The pair finished the session higher, supported by broad based AUD weakness which inspired a sharp rally by EUR/AUD and also generally weaker USD which fell over 0.3%. In terms of Eurozone specific macroeconomic commentary, ECB's Weidmann said that buying government bonds risks blurring line between monetary and fiscal policy. He also added that low interest rates can give impulse to the economy and that he sees German economic upswing continuing this year and next.
At the same time, ECB's Coeure said that there is no binding limit to where main interest rate can go; ECB may not add long-term loans as growth recovers.
In spite of a weaker USD and AUD weakness inspired gains for GBP/AUD following the release of the latest jobs report from Australia, the pair settled little changed as broad based EUR strength saw EUR/GBP trend higher and in turn offset any potential gains for the pair. There was little in terms of UK specific macroeconomic commentary, but RICS global director King said that unless we see a marked increase in the number of homes coming up for sale we could well be looking at price rises becoming unsustainable in some areas.
The pair finished the session lower, amid unfavourable interest rate differential flows as USTs remained supported by corporate hedging related flow and also somewhat weaker weekly US jobs report. This in turn sent USTs higher, amid touted buying by real money and also CTA accounts.
There was also unconfirmed market talk of a NY think-tank report on Bank of Japan policy saying they expect no change in monetary policy next week due to inflation sitting at a five-year high. The report also said to say that the central bank is keen to differentiate the slower buying of JGBs from a taper, with the amount to increase as needed.

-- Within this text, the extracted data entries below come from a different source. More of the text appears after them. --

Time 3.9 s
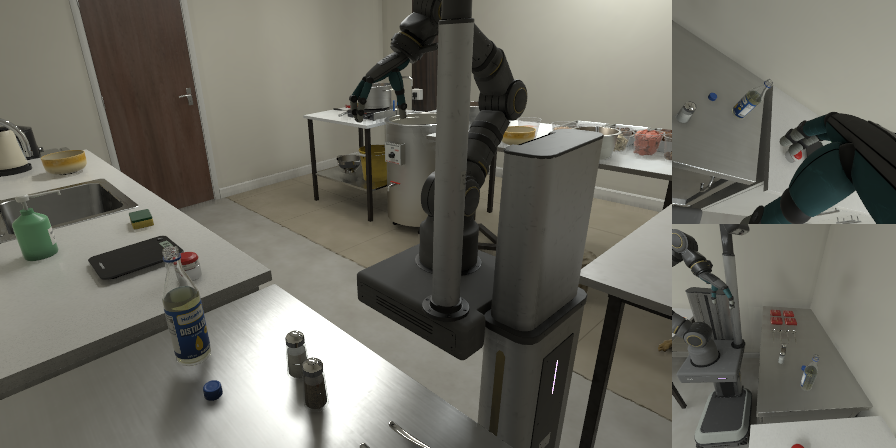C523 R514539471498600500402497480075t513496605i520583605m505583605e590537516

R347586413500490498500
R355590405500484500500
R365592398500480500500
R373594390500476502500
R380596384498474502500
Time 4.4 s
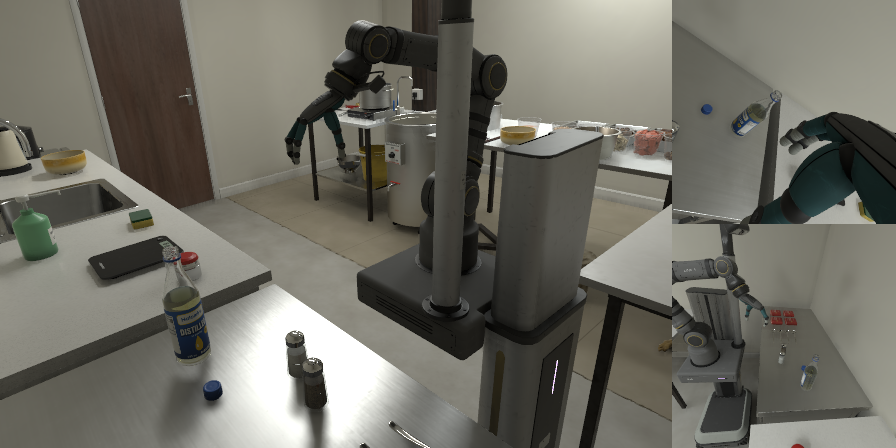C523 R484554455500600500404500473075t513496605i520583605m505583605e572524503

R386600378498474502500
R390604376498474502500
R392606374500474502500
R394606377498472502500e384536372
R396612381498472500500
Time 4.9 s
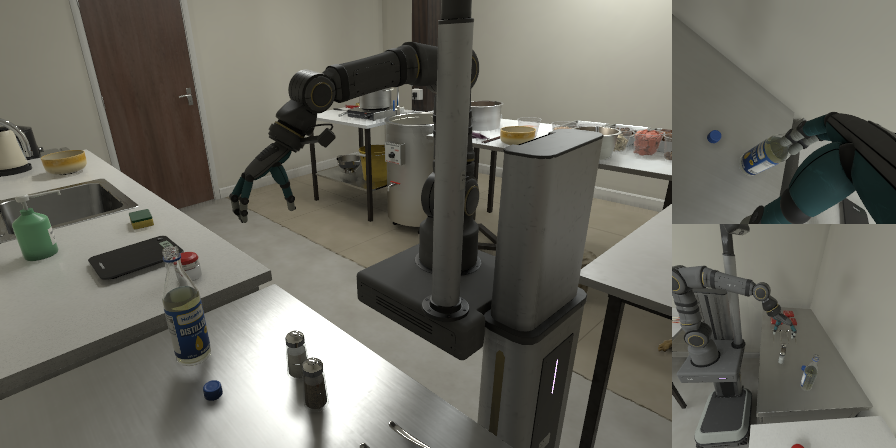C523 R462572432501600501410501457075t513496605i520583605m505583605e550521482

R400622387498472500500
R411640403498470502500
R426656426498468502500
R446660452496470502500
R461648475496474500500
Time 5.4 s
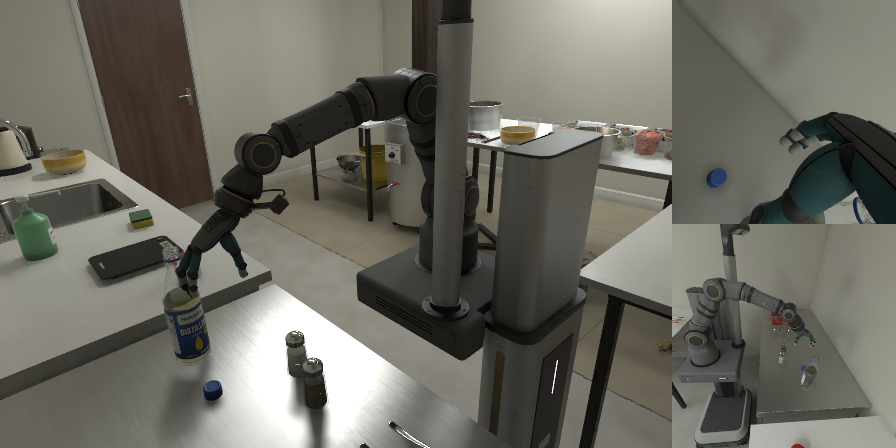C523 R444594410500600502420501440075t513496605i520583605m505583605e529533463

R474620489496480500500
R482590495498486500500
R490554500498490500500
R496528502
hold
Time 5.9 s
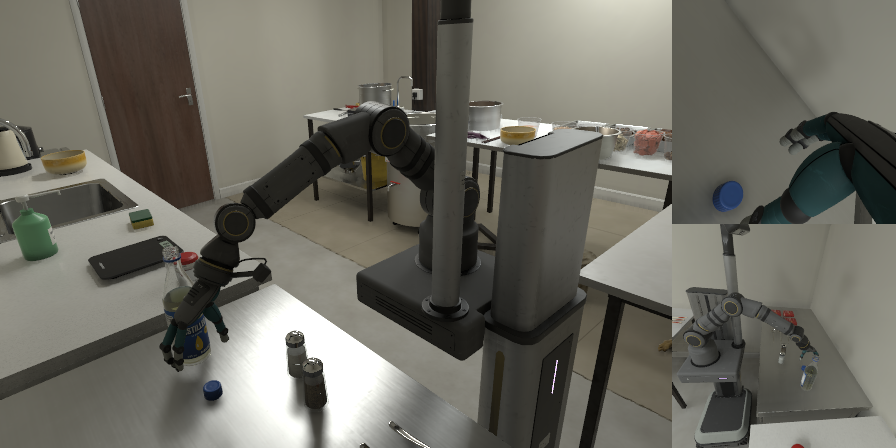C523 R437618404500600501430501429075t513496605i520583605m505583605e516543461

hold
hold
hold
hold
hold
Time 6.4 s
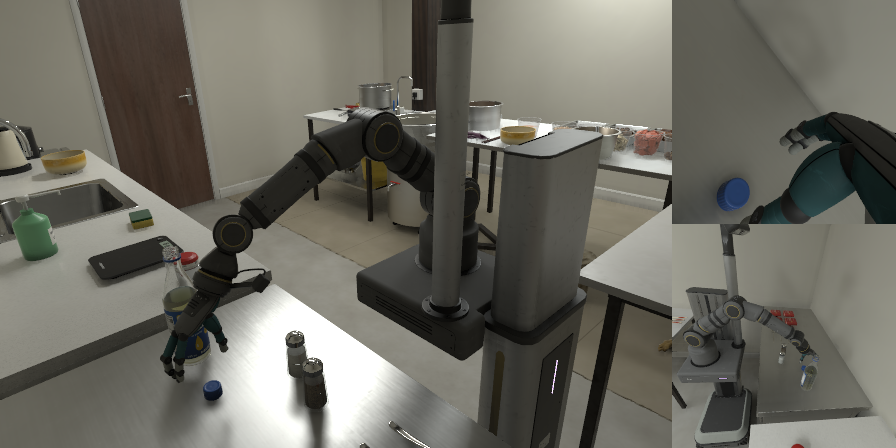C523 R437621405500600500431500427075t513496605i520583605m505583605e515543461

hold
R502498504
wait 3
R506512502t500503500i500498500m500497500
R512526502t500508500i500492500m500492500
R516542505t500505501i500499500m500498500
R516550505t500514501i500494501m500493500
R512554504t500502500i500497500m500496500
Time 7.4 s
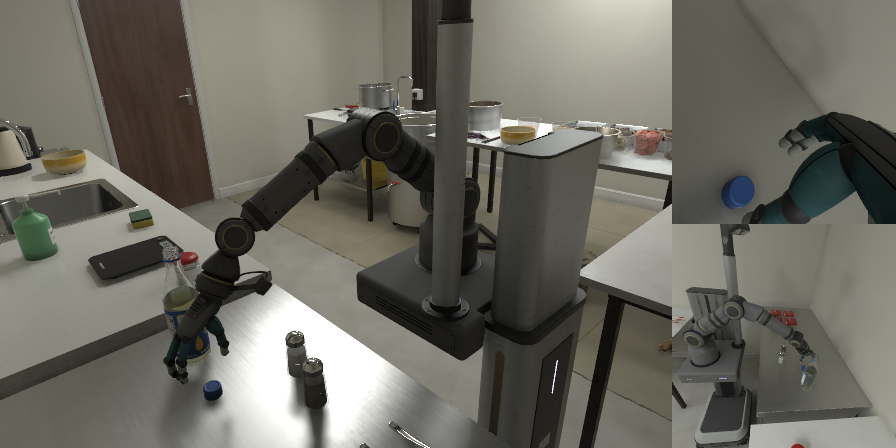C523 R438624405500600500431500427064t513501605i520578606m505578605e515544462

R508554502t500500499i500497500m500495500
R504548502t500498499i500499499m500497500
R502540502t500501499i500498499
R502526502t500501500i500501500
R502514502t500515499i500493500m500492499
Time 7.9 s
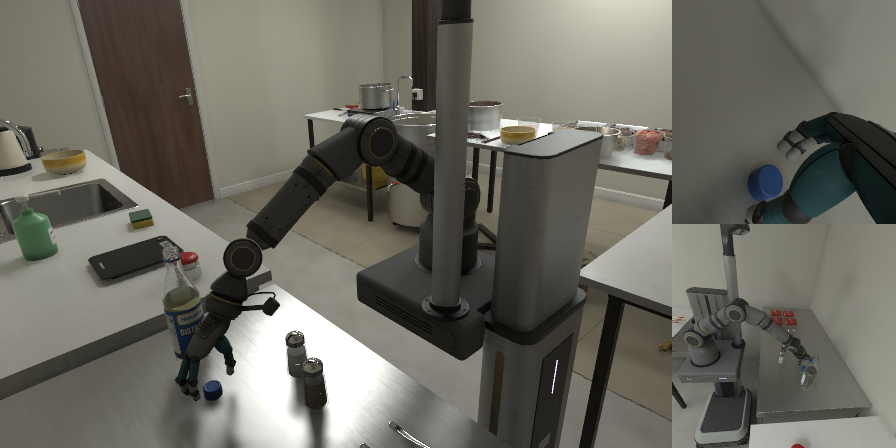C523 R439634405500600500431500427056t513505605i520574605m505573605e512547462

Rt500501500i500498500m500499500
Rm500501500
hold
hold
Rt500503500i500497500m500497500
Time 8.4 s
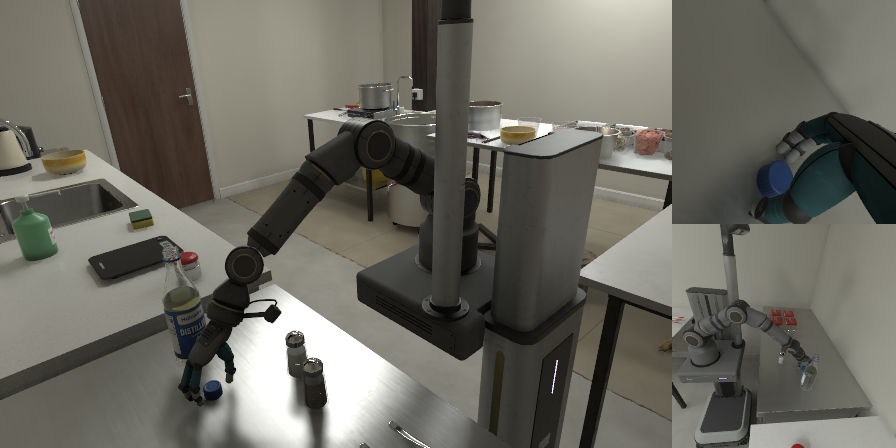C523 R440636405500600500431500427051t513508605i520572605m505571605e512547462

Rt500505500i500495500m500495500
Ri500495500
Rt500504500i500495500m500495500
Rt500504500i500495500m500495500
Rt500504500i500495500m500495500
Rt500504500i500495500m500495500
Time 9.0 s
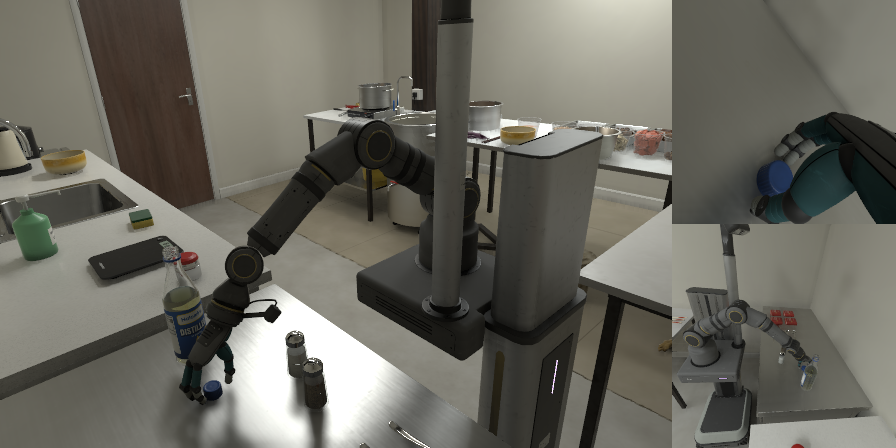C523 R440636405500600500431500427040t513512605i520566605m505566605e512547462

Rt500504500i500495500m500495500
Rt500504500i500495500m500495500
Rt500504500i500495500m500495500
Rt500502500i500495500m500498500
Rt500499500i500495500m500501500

AUD fell sharply across the board overnight during the Asian session following the release of the latest jobs report which showed that the country suffered its lowest annual jobs growth in 17 years. At the same time, the report revealed that the participation rate fell to 64.6% in December, the lowest level since 2006. The broad based selling pressure in turn buoyed EUR and GBP related crosses, both climbing back above their respective 21DMA levels.